Space race: a new tome captures 70 years of Pierre Cardin’s designs
Pierre Cardin’s sprawling legacy of innovation might be hard to quantify, but
a new tome from Assouline celebrating the 95-year-old designer, endeavours to do
just that. Tracing a career that spans 70 years, the book outlines what it is
that makes the influential designer’s work so compelling.
Cardin ‘infused his personality into his business’, Jean-Pascal Hesse writes
in the book’s introduction. That infusion formed the DNA of Cardin’s brand: the
geometry of his shapes and structures, and the relentless drive to experiment.
The book surveys this, along with Cardin’s forward-facing philosophy of
business. Consider his creation of what we would now term a lifestyle brand,
something that in the 1960s was not de rigueur among France’s couturiers.

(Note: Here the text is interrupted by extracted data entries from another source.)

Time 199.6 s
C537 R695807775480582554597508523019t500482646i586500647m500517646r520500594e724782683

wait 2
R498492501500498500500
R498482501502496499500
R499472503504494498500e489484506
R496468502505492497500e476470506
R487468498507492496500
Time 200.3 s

We are taken through the beginnings of Cardin’s influential career, from the
Cosmocorps collections that made his name synonymous with the space age, through
to furniture design and later experiments with structure, fabric and movement.

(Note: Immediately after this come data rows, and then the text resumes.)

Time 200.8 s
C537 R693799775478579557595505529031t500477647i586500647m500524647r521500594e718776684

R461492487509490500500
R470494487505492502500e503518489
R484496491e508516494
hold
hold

But it’s the images from the 1960s that are among Cardin’s most loved from the
book.
‘My favourite is obviously the period when I began to be known in my career
for my very avant-gardist cuttings,’ he explains ahead of a Pierre Cardin pop-up
shop at London’s Maison Assouline, opening today. ‘For example, the Cosmocorps
line, which reminds me the conquest of space. I have always been marked by this
opening towards space, the conquest of the moon.’
In an industry known for its obsession with newness and modernity, Cardin’s
designs – the famous Bubble dress, or his Plexiglas jewellery – linger on in
cultural memory as markers of innovation. And looking back, Cardin remembers the
earliest days of his brand as being a fruitful, exhilarating time. ‘Undeniably
at the beginning when I left Dior, I was motivated by a big ambition. I wanted
to introduce my style more than anything.’
This is not the first Pierre Cardin book from Assouline, but as the designer
points out, ‘it is a unique experience in the world of fashion to celebrate 70
years of design’, so this lengthy retrospective is merited. In a preface written
by Marisa Berenson (granddaughter of Cardin’s former employer Elsa
Schiaparelli), Cardin is described as ‘a man of paradoxes and contradictions...
a man with no boundaries or limits in himself as in the universe’.
And Cardin’s work does not begin or end with clothing. Industrial design,
furniture, interiors and automobiles all benefited from Cardin’s rigorous eye.
But fashion is still at the centre of all that he does, even after 70 years.
‘Fashion is still the best way to express creative vision,’ he affirms. ‘I am
first and foremost a fashion designer.’ But as Pierre Cardin shows, work across
design fields is how he elucidates his vision of the world. ‘Fashion,’ he is
quoted as saying, ‘is an X-ray of society.’ If that is indeed the case, then at
its bones, Cardin’s society is rigorous, stylish and endlessly modern.